Hello!
My name is Lydia, I am the team lead of a small DataScience team in QIWI.
My guys quite often face the task of researching customer needs, and in this post I would like to share thoughts on how to start a topic with segmentation and what approaches can help to understand the sea of unallocated data.
Who will surprise with personalization now? The lack of personal offers in a product or service already seems like a bad man, and we are waiting for the same cream selected only for us everywhere from a Instagram feed to a personal tariff plan.
However, where does that content or offer come from? If this is your first time immersing yourself in the dark waters of machine learning, you will surely come across the question of where to start and how to identify the very interests of the client. Most often, if there is a large user base and lack of knowledge about them, there is a desire to go in two popular ways:
1. Manually mark the sample of users and train on it a model that allows you to determine whether this class or classes belong to - in the case of a multiclass target.
This is a good option, but at the initial stage it can be a trap - after all, we still do not know what segments we have in principle and how useful they will be for promoting new product features, communications, and more. Not to mention the fact that manual client markup is quite expensive and sometimes difficult, because the more services you have, the more data you need to look through to understand how this client lives and breathes. It is very likely that something like this will turn out:
2. Having burned themselves on option # 1, they often choose the option of
unsupervised analysis without a training sample.
If you leave out jokes about the effectiveness of kmeans, then there is one important point that combines all clustering methods without training - they simply allow you to combine customers based on proximity by selected metrics. For example, the number of purchases, the number of days of life, balance, and more.

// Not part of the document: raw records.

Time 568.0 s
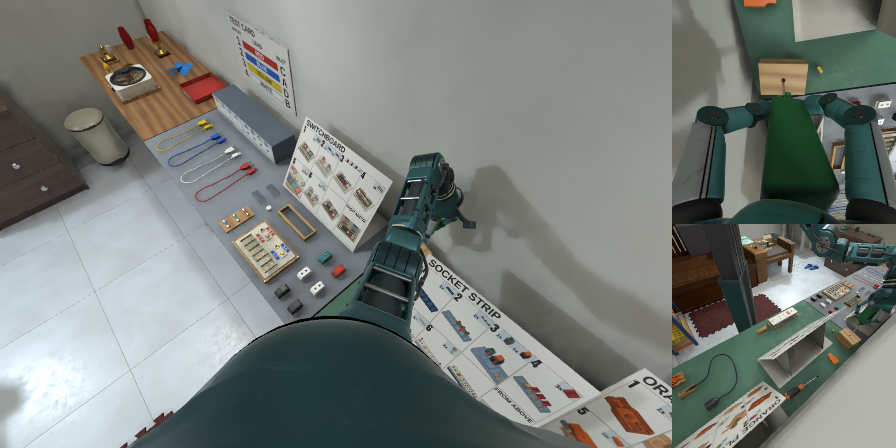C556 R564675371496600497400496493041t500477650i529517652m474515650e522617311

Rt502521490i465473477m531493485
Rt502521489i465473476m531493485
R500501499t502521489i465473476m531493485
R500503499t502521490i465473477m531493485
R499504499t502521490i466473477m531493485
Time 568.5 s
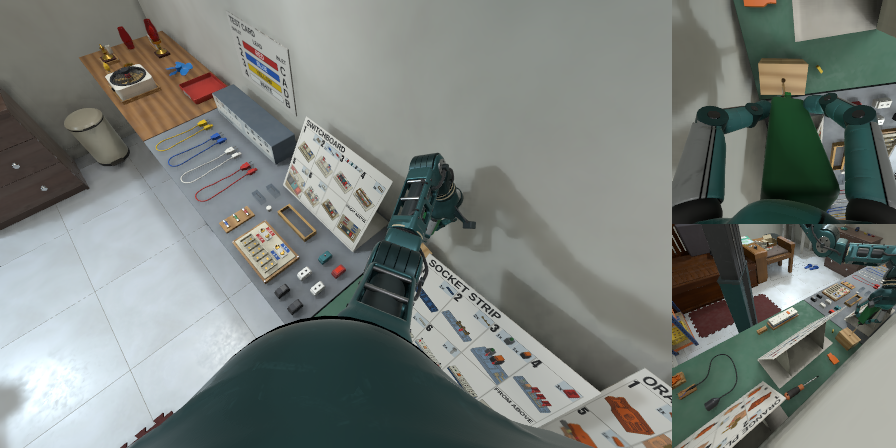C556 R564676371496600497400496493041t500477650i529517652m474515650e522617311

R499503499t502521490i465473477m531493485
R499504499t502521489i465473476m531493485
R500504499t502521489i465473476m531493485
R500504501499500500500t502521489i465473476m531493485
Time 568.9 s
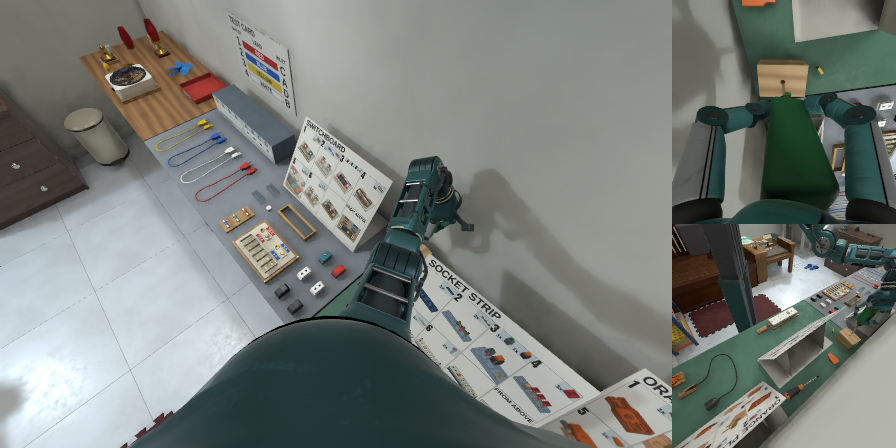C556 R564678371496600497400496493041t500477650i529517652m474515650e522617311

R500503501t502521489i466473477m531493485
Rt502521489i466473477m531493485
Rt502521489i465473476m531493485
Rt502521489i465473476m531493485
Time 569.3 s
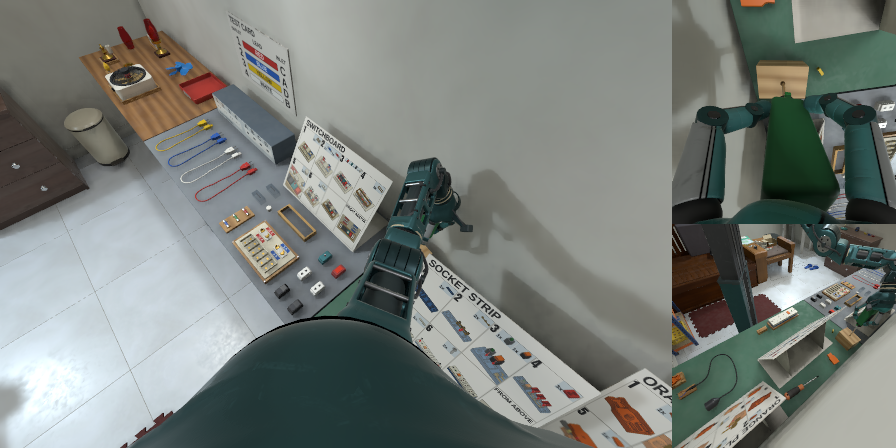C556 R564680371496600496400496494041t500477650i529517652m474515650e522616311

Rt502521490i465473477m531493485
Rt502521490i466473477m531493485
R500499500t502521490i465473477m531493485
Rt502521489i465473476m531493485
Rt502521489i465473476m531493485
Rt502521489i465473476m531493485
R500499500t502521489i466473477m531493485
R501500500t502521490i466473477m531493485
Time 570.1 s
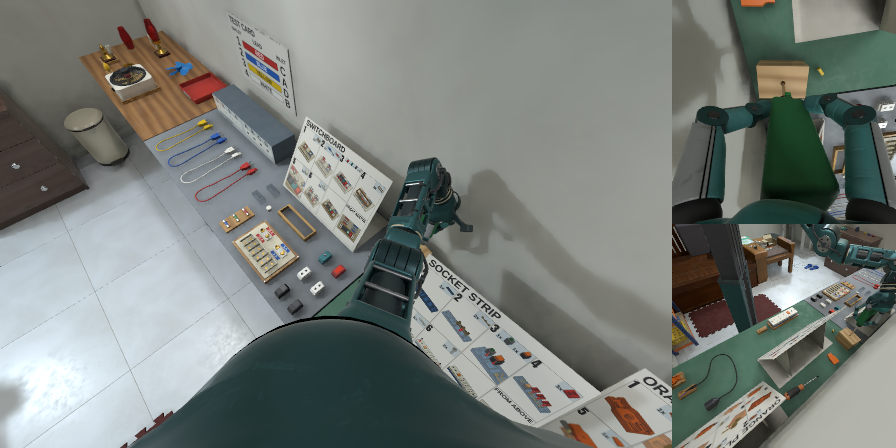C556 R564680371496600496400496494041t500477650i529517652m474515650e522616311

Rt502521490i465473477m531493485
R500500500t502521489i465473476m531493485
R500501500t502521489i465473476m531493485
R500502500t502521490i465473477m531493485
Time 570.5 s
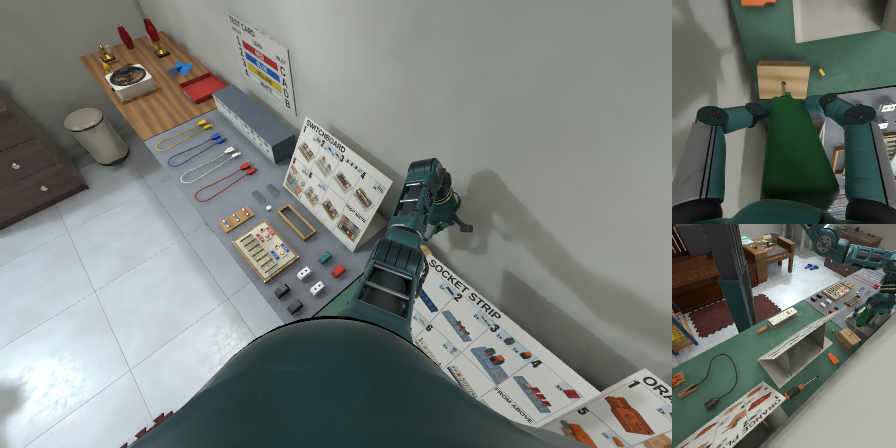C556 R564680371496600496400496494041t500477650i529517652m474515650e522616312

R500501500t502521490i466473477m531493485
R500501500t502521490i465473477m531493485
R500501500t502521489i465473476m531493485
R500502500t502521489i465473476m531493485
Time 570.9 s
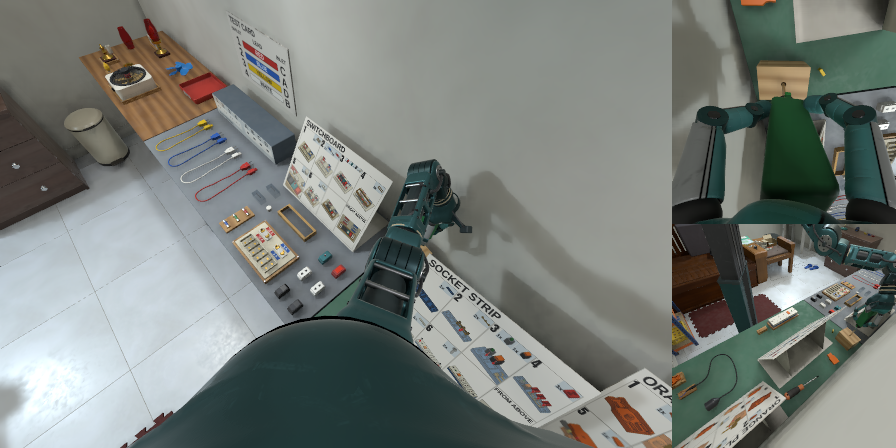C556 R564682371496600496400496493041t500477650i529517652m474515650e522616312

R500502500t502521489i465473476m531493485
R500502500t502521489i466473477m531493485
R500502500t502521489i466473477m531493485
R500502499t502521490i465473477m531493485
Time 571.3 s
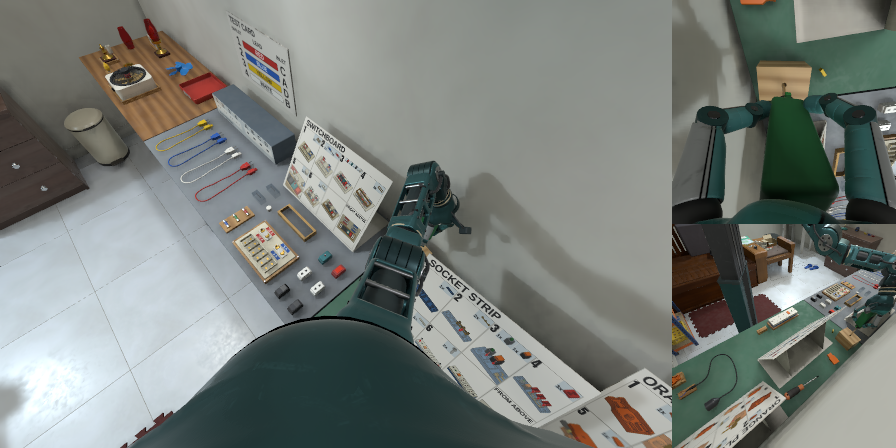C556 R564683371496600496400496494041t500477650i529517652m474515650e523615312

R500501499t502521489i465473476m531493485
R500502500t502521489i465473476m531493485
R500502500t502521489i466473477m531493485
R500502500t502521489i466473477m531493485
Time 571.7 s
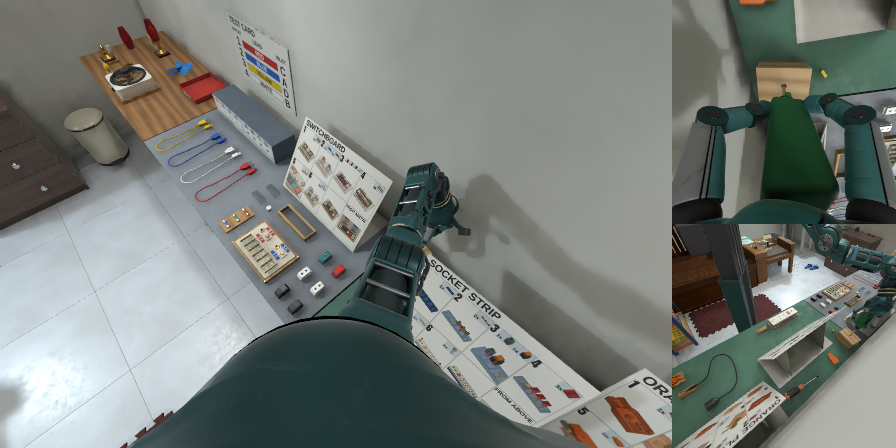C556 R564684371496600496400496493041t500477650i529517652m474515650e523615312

This can also be useful if you want to divide your audience into large groups and then study each, or highlight the core and segments lagging behind product metrics.
For example, in a two-dimensional space, a useful result may look like this - you can immediately see which clusters are worth exploring in more detail.
But the more metrics you used for clustering, the more difficult it will be to interpret the result. And those same customer preferences are still shrouded in mystery.
What to do, here's the question? At QIWI, we have repeatedly racked our brains over this dilemma until we come to a curious model inspired by
this article . Among other cases, the article described the decision from Konstantin Vorontsov to highlight latent patterns of behavior of bank card users based on
the BigARTM library .
The bottom line is that client transactions were presented as a set of words and then from the resulting text collection, where document = client, and words = MCC codes (merchant category code, international classification of outlets), text topics were allocated using one of the Natural Language Processing tools ( NLP) -
thematic modeling .
In our performance, the pipeline looks like this:
It sounds absolutely natural - if we want to understand how and how our audience lives, why not imagine the actions that customers perform inside our ecosystem as a story told by them. And make a guide to the topics of these stories.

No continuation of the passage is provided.